The problem occurs when I have to put inside my own init.pb and predict.pb files from different model. My model is densnet.
The error is:
[F given_tensor_fill_op.h:27] Check failed: output->size() == values_.size() output size: 159744 given size: 75129
Does anyone has accomplished to work the AI Camera Caffe2 project or any other pytorch/caffe2 project with different model in ANDROID??
Is this caffe2 inside the specific android project only works with squeezenet?
@smth thank you for taking the time to help with my problem these days before Christmas.
I will try your solution this afternoon and I will notify you again about the results.
A lot of people from Udacity/Facebook scholarship challenge that is currently running are interested in this!!
@smth
I tried to use latest NDK 18.
Unfortunately it gives the below error:
““Build command failed.
Error while executing process C:\Users\farmaker1\AppData\Local\Android\Sdk\cmake\3.6.4111459\bin\cmake.exe with arguments {–build C:\Users\farmaker1\Desktop\Sumith\app.externalNativeBuild\cmake\debug\armeabi-v7a --target native-lib}
ninja: error: ‘…/…/…/…/src/main/jniLibs/armeabi-v7a/libcaffe2.a’, needed by ‘…/…/…/…/build/intermediates/cmake/debug/obj/armeabi-v7a/libnative-lib.so’, missing and no known rule to make it””
This error did not occur with NDK 17. and different CMakelists file (Which project I have managed to run it in mobile…BUT only works with Squeezenet init and predict files which was my main concern)
I would be glad if you gave me your thoughts about that.
I won’t debug doing stuff on Windows (sorry), but from what I can see, the Android app build cannot find libcaffe2.a: You’re supposed to get a libcaffe2.a for armeabi-v7a (and for x86) from building caffe for Android from PyTorch master (twice) and then copy it to the respective directory.
@tom Thank you for taking time to answer my question.

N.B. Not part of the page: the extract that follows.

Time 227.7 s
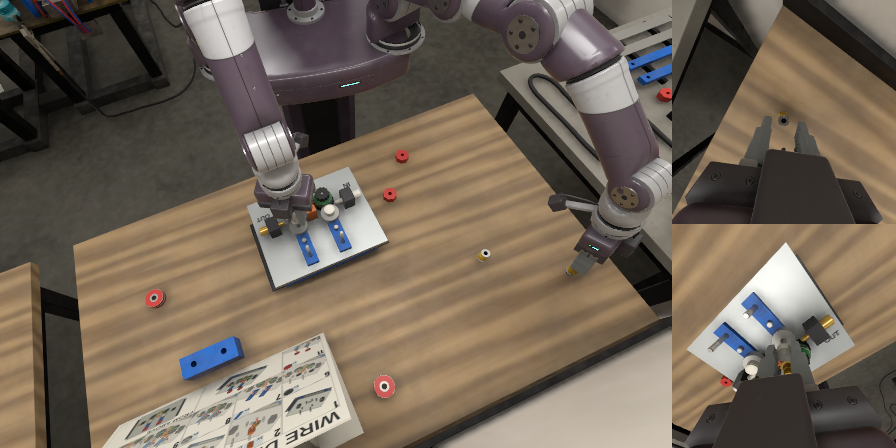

As Pytorch is getting more users these questions will become more and more frequent. A last question. Do you know if this AICamera example is for Squeezenet only or we can use our Densnet files?
Happy holidays!
Hi, I’ve been working with the AICamera example for PyTorch with MobileNet V2. As Ji Lin’s MobileNet V2 implementation includes a dropout layer, I wasn’t able to export the model to Android in the stable PyTorch 1.0 release (execution with predictor failed in both Python and Android). So, I had to remove that layer. Also, I couldn’t export the pretrained SqueezeNet model from PyTorch as it uses ceil_mode=True and ONNX export failed with that.
This week I cloned the PyTorch master from GitHub, as I saw those issues were fixed. I built the library and installed it, then I was able to export the models and execute them with predictor in Python. Then I also built the Caffe 2 API for Android using the build_android.sh script from the repo and copied the files to the AICamera project. I then copied the MobileNet V2 with dropout init_net and predict_net to the Android project and it worked perfectly. Nevertheless, when I tried to use the pretrained SqueezeNet model that I had exported, the Android app crashed in the model execution with predictor (even though it executed without trouble in Python).
I want to know how to fix it as I’ve seen SqueezeNet has been used with AICamera.
Some details that might help:
In stable PyTorch, the ONNX exported graph included the dropout and that was the reason why it couldn’t be executed with predictor. Now the dropout is not in the graph and I think that’s why it is executed correctly in both Python and PyTorch. What I mean is that it might have nothing to do with me building/updating the Caffe 2 API for Android.
I tried with both the original SqueezeNet pretrained model and a transfer-learning-trained one but none of them worked (it must be something in the architecture).